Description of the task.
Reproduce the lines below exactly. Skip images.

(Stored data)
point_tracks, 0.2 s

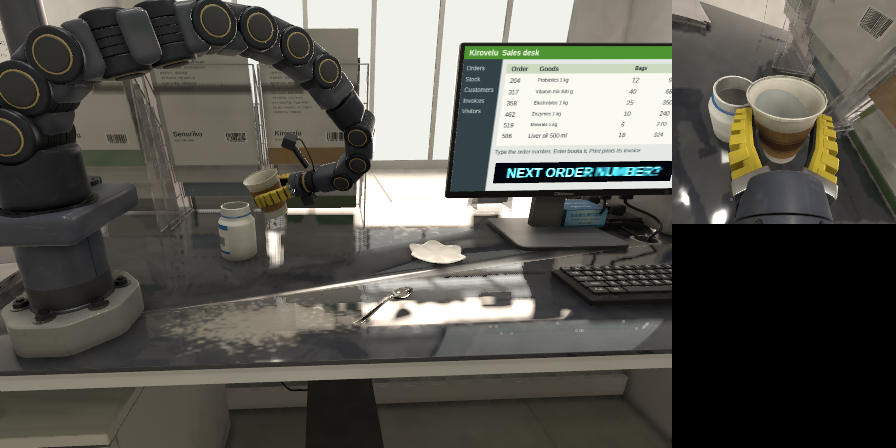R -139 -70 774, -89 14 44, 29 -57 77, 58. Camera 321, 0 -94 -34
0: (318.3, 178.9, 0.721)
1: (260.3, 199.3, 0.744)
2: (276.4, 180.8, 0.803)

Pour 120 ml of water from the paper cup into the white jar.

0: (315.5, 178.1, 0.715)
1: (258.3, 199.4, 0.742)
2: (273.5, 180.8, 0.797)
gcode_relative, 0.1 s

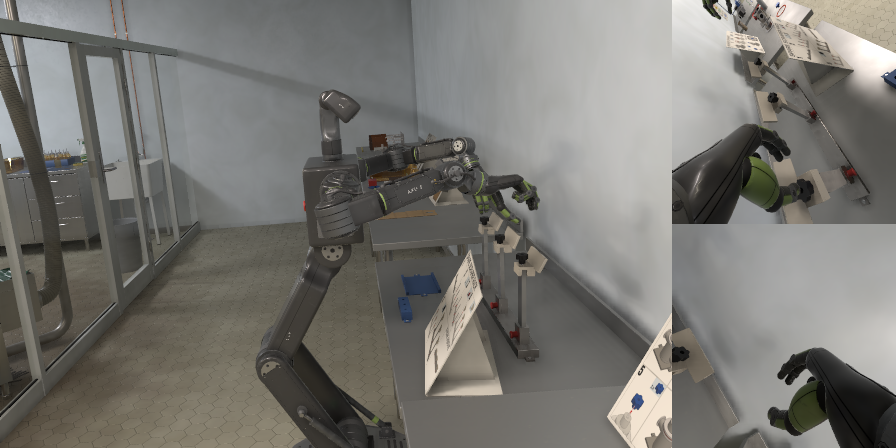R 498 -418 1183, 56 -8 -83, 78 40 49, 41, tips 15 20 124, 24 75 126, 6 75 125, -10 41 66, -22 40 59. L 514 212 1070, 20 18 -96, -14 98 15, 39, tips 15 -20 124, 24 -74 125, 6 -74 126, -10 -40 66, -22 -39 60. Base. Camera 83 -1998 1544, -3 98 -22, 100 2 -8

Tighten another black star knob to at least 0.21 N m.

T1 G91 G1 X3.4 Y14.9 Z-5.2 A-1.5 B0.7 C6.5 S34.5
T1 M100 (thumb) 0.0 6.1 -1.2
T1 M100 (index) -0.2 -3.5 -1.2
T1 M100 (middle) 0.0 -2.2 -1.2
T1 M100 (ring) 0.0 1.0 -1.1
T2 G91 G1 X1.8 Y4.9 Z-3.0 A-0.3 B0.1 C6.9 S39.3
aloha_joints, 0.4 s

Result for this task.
point_tracks, 0.2 s

R -139 -70 774, -89 14 44, 29 -57 77, 58. Camera 321, 0 -94 -34
0: (318.3, 178.9, 0.721)
1: (260.3, 199.3, 0.744)
2: (276.4, 180.8, 0.803)

Pour 120 ml of water from the paper cup into the white jar.

0: (315.5, 178.1, 0.715)
1: (258.3, 199.4, 0.742)
2: (273.5, 180.8, 0.797)
gcode_relative, 0.1 s

R 498 -418 1183, 56 -8 -83, 78 40 49, 41, tips 15 20 124, 24 75 126, 6 75 125, -10 41 66, -22 40 59. L 514 212 1070, 20 18 -96, -14 98 15, 39, tips 15 -20 124, 24 -74 125, 6 -74 126, -10 -40 66, -22 -39 60. Base. Camera 83 -1998 1544, -3 98 -22, 100 2 -8

Tighten another black star knob to at least 0.21 N m.

T1 G91 G1 X3.4 Y14.9 Z-5.2 A-1.5 B0.7 C6.5 S34.5
T1 M100 (thumb) 0.0 6.1 -1.2
T1 M100 (index) -0.2 -3.5 -1.2
T1 M100 (middle) 0.0 -2.2 -1.2
T1 M100 (ring) 0.0 1.0 -1.1
T2 G91 G1 X1.8 Y4.9 Z-3.0 A-0.3 B0.1 C6.9 S39.3
aloha_joints, 0.4 s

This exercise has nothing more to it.